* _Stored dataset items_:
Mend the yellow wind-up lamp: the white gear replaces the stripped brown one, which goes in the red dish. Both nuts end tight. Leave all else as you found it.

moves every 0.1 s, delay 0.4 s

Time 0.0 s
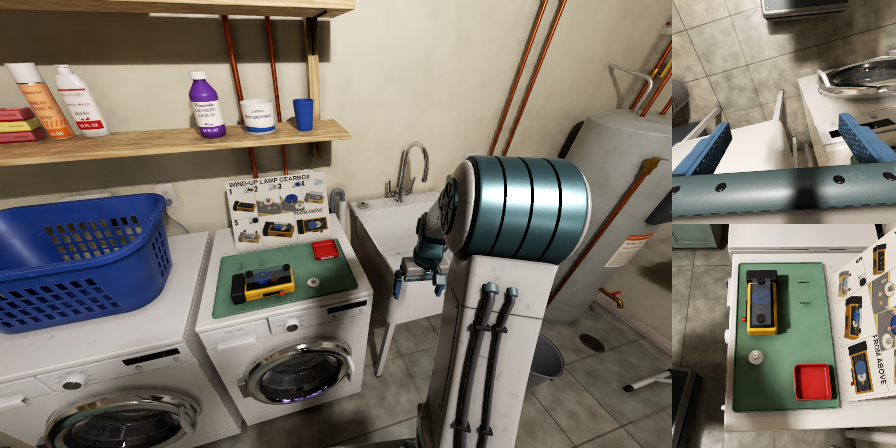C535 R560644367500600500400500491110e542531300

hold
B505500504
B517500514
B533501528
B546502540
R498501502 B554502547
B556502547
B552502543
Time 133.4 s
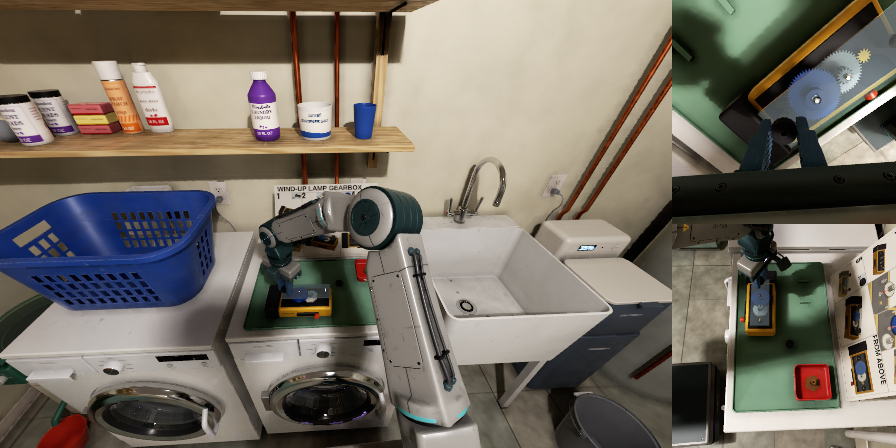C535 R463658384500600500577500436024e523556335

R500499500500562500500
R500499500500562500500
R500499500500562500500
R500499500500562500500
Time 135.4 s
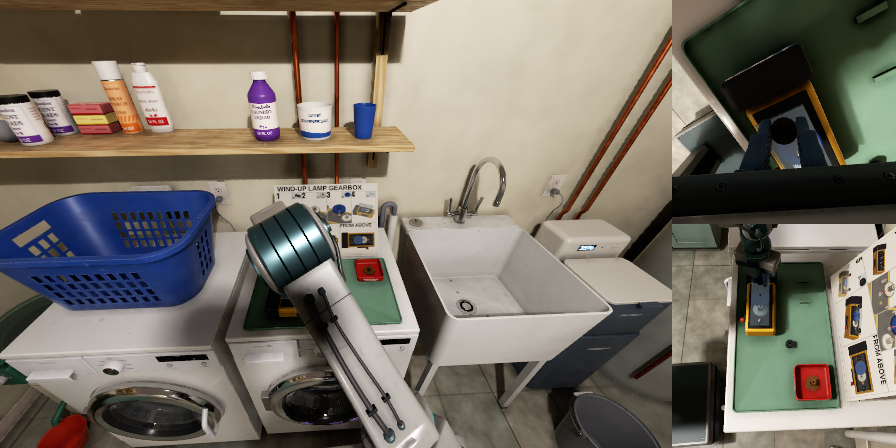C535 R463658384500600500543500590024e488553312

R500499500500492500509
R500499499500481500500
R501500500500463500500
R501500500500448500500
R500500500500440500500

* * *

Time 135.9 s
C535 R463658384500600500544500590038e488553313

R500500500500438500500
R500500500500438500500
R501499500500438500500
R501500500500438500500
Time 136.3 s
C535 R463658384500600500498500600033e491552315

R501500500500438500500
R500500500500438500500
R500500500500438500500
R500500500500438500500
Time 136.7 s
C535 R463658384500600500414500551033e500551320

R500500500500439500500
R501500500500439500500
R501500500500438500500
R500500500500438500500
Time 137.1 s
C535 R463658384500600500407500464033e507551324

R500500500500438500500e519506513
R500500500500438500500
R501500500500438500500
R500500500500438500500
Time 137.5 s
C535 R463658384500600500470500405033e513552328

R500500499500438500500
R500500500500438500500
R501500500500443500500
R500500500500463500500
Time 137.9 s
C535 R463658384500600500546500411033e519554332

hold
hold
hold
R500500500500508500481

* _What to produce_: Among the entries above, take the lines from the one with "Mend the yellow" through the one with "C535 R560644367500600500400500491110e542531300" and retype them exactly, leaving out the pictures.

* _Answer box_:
Mend the yellow wind-up lamp: the white gear replaces the stripped brown one, which goes in the red dish. Both nuts end tight. Leave all else as you found it.

moves every 0.1 s, delay 0.4 s

Time 0.0 s
C535 R560644367500600500400500491110e542531300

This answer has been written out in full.